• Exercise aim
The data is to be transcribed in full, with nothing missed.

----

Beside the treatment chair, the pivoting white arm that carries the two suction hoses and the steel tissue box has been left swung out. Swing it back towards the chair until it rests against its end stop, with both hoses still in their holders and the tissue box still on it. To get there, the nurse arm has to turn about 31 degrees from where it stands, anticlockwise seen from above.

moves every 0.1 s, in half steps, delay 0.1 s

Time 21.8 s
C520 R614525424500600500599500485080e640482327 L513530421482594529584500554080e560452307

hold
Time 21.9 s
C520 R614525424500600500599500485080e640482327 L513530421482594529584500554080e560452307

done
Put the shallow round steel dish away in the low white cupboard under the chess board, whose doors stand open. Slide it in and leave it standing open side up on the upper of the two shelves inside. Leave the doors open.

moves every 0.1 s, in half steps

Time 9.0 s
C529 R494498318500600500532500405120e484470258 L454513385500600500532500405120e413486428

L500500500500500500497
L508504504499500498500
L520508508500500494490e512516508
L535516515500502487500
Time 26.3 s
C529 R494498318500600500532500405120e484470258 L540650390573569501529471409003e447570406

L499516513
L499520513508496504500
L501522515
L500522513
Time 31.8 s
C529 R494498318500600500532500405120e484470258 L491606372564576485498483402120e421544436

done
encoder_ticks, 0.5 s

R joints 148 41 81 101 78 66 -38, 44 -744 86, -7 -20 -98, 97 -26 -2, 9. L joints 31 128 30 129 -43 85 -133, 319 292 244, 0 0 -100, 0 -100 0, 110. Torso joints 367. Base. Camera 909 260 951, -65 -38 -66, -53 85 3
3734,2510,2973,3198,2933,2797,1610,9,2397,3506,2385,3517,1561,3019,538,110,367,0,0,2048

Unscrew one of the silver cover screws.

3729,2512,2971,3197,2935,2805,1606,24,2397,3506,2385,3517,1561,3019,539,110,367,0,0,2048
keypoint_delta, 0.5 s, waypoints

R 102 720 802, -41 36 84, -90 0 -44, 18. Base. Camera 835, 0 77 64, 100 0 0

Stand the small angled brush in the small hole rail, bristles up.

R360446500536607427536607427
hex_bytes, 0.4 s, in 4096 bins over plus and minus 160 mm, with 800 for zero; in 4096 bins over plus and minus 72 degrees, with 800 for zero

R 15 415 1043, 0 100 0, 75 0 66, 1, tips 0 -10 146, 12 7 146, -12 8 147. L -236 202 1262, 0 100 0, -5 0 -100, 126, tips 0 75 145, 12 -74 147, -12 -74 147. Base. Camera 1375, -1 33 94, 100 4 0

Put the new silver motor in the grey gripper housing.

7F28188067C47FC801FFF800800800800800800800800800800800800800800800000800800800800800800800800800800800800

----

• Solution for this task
Beside the treatment chair, the pivoting white arm that carries the two suction hoses and the steel tissue box has been left swung out. Swing it back towards the chair until it rests against its end stop, with both hoses still in their holders and the tissue box still on it. To get there, the nurse arm has to turn about 31 degrees from where it stands, anticlockwise seen from above.

moves every 0.1 s, in half steps, delay 0.1 s

Time 21.8 s
C520 R614525424500600500599500485080e640482327 L513530421482594529584500554080e560452307

hold
Time 21.9 s
C520 R614525424500600500599500485080e640482327 L513530421482594529584500554080e560452307

done
Put the shallow round steel dish away in the low white cupboard under the chess board, whose doors stand open. Slide it in and leave it standing open side up on the upper of the two shelves inside. Leave the doors open.

moves every 0.1 s, in half steps

Time 9.0 s
C529 R494498318500600500532500405120e484470258 L454513385500600500532500405120e413486428

L500500500500500500497
L508504504499500498500
L520508508500500494490e512516508
L535516515500502487500
Time 26.3 s
C529 R494498318500600500532500405120e484470258 L540650390573569501529471409003e447570406

L499516513
L499520513508496504500
L501522515
L500522513
Time 31.8 s
C529 R494498318500600500532500405120e484470258 L491606372564576485498483402120e421544436

done
encoder_ticks, 0.5 s

R joints 148 41 81 101 78 66 -38, 44 -744 86, -7 -20 -98, 97 -26 -2, 9. L joints 31 128 30 129 -43 85 -133, 319 292 244, 0 0 -100, 0 -100 0, 110. Torso joints 367. Base. Camera 909 260 951, -65 -38 -66, -53 85 3
3734,2510,2973,3198,2933,2797,1610,9,2397,3506,2385,3517,1561,3019,538,110,367,0,0,2048

Unscrew one of the silver cover screws.

3729,2512,2971,3197,2935,2805,1606,24,2397,3506,2385,3517,1561,3019,539,110,367,0,0,2048
keypoint_delta, 0.5 s, waypoints

R 102 720 802, -41 36 84, -90 0 -44, 18. Base. Camera 835, 0 77 64, 100 0 0

Stand the small angled brush in the small hole rail, bristles up.

R360446500536607427536607427
hex_bytes, 0.4 s, in 4096 bins over plus and minus 160 mm, with 800 for zero; in 4096 bins over plus and minus 72 degrees, with 800 for zero

R 15 415 1043, 0 100 0, 75 0 66, 1, tips 0 -10 146, 12 7 146, -12 8 147. L -236 202 1262, 0 100 0, -5 0 -100, 126, tips 0 75 145, 12 -74 147, -12 -74 147. Base. Camera 1375, -1 33 94, 100 4 0

Put the new silver motor in the grey gripper housing.

7F28188067C47FC801FFF800800800800800800800800800800800800800800800000800800800800800800800800800800800800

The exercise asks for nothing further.